The final part of this Lupa J puzzle is the visual element. While the latest clip, for This Suburb, was made by Kat Silverosa – though edited by Jones - they have used film clips and photos as not just a way to market the song but as part of the overall concept from the start. In some ways it’s like how Natasha Khan approaches her Bat For Lashes projects or Grimes creates her packages: the visuals are part of the creative process, not the bit you add at the end.


“I’ve always been interested in visual stuff as much is music, from a young age. The very first song of mine I put online I made a clip all myself and it’s always been something that I do simultaneously. Grimes has always been a huge influence on that sort of thing.”

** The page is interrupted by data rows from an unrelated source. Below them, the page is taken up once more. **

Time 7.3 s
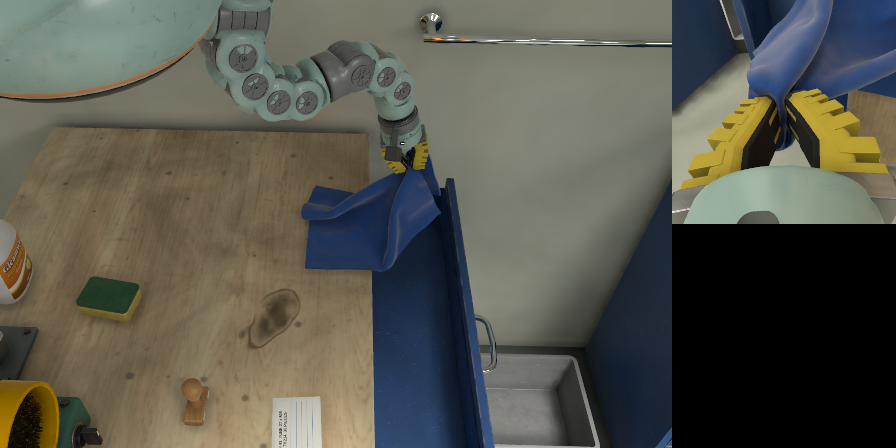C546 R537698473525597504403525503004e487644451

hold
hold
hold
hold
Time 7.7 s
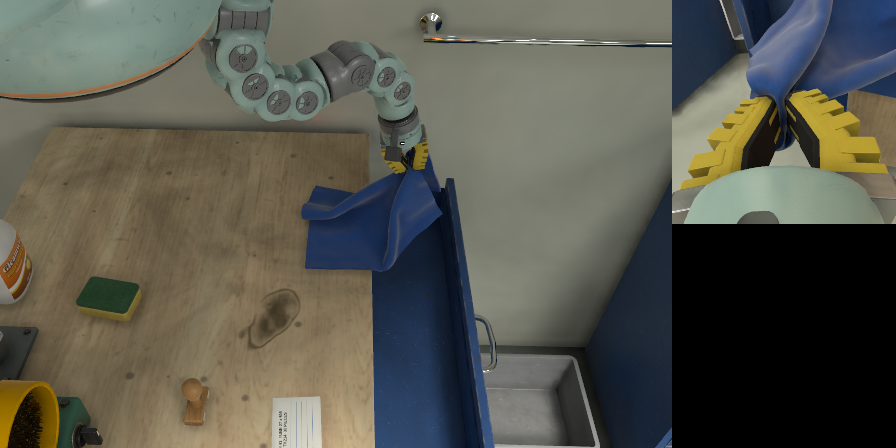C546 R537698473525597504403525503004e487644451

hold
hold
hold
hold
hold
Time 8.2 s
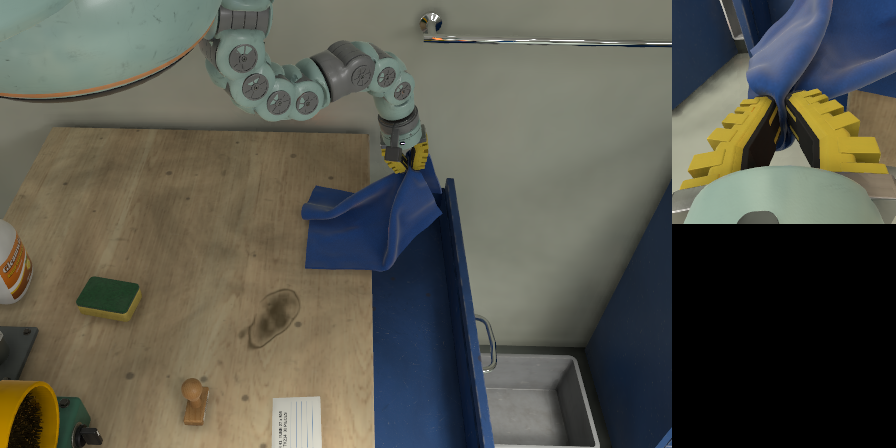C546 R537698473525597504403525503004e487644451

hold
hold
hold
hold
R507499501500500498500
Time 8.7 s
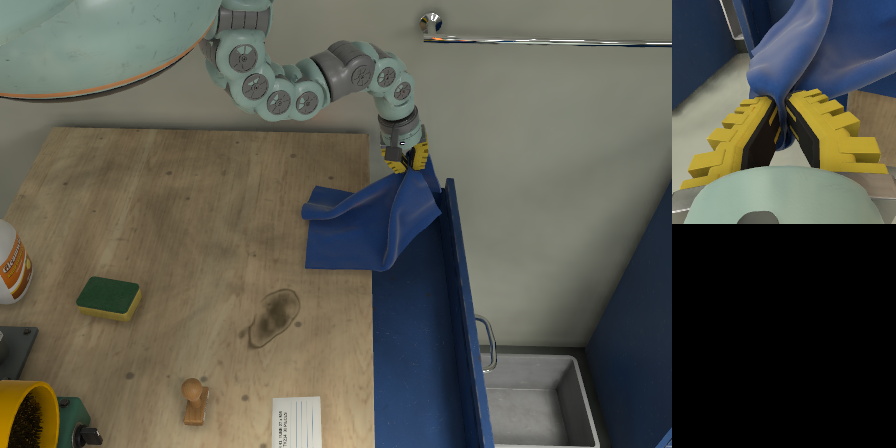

It’s worth noting, if it’s not already clear, that since the first album, Jones has confirmed an identity as non-binary, with they/their pronouns. How much of this clarity in all aspects of their life, is connected to the clear eyed direction of this album?


“I only [recently] publicly came out as non-binary - and I’m not fussed about non-binary or gender queer or whatever: there are a whole lot of words you can use for that - but I thought about it for quite a while, and came to different conclusions about it,” says Jones. “I’ve been going by those pronouns in my close circle of friends for a while, but, I don’t know, for a while I had this feeling that as a female artist, and one who was really feminist about being a producer, that I had an obligation to exist still, and not choose my pronouns, as a female.


“I think that prevented me from wanting to do anything for a while, but I came to a point where I was like, actually, if I do feel comfortable in this and, publicly, that’s going to help a whole other range of people.”


It’s a balancing of control and no control. Conformity and freedom.


“It’s not the main thing with the album at all but it is present in the album’s overall themes of feeling like I’ve in the past not recognised myself completely because I’m trying to be accepted by other people.”


As Lupa J sang only two years ago, “it’s not enough for me anymore”.


To Breathe Underwater is out on November 13.